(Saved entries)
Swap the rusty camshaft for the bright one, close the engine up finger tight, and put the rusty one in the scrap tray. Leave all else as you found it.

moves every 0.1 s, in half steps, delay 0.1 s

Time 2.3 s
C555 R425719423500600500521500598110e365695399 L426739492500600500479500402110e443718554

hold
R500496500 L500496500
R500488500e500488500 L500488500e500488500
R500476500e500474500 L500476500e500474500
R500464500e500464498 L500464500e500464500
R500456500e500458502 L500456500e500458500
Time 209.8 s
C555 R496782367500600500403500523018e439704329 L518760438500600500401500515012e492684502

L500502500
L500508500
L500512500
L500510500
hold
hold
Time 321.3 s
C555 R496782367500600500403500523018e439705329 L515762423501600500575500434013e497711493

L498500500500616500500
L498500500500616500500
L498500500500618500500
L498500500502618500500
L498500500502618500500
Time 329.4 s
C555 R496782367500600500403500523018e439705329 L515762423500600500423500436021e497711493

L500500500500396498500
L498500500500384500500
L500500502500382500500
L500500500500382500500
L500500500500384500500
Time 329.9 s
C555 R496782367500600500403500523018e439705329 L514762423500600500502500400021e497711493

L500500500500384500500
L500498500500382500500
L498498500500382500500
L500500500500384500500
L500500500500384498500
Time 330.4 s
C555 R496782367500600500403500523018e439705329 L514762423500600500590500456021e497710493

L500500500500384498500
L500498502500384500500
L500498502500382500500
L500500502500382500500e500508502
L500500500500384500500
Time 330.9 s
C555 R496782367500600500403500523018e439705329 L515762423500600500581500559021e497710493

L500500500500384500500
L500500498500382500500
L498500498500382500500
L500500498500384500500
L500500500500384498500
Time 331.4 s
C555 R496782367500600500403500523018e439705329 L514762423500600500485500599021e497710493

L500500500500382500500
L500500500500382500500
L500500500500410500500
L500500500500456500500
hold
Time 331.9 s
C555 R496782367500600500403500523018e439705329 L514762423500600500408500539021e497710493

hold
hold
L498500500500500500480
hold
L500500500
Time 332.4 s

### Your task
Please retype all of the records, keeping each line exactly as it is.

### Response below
Swap the rusty camshaft for the bright one, close the engine up finger tight, and put the rusty one in the scrap tray. Leave all else as you found it.

moves every 0.1 s, in half steps, delay 0.1 s

Time 2.3 s
C555 R425719423500600500521500598110e365695399 L426739492500600500479500402110e443718554

hold
R500496500 L500496500
R500488500e500488500 L500488500e500488500
R500476500e500474500 L500476500e500474500
R500464500e500464498 L500464500e500464500
R500456500e500458502 L500456500e500458500
Time 209.8 s
C555 R496782367500600500403500523018e439704329 L518760438500600500401500515012e492684502

L500502500
L500508500
L500512500
L500510500
hold
hold
Time 321.3 s
C555 R496782367500600500403500523018e439705329 L515762423501600500575500434013e497711493

L498500500500616500500
L498500500500616500500
L498500500500618500500
L498500500502618500500
L498500500502618500500
Time 329.4 s
C555 R496782367500600500403500523018e439705329 L515762423500600500423500436021e497711493

L500500500500396498500
L498500500500384500500
L500500502500382500500
L500500500500382500500
L500500500500384500500
Time 329.9 s
C555 R496782367500600500403500523018e439705329 L514762423500600500502500400021e497711493

L500500500500384500500
L500498500500382500500
L498498500500382500500
L500500500500384500500
L500500500500384498500
Time 330.4 s
C555 R496782367500600500403500523018e439705329 L514762423500600500590500456021e497710493

L500500500500384498500
L500498502500384500500
L500498502500382500500
L500500502500382500500e500508502
L500500500500384500500
Time 330.9 s
C555 R496782367500600500403500523018e439705329 L515762423500600500581500559021e497710493

L500500500500384500500
L500500498500382500500
L498500498500382500500
L500500498500384500500
L500500500500384498500
Time 331.4 s
C555 R496782367500600500403500523018e439705329 L514762423500600500485500599021e497710493

L500500500500382500500
L500500500500382500500
L500500500500410500500
L500500500500456500500
hold
Time 331.9 s
C555 R496782367500600500403500523018e439705329 L514762423500600500408500539021e497710493

hold
hold
L498500500500500500480
hold
L500500500
Time 332.4 s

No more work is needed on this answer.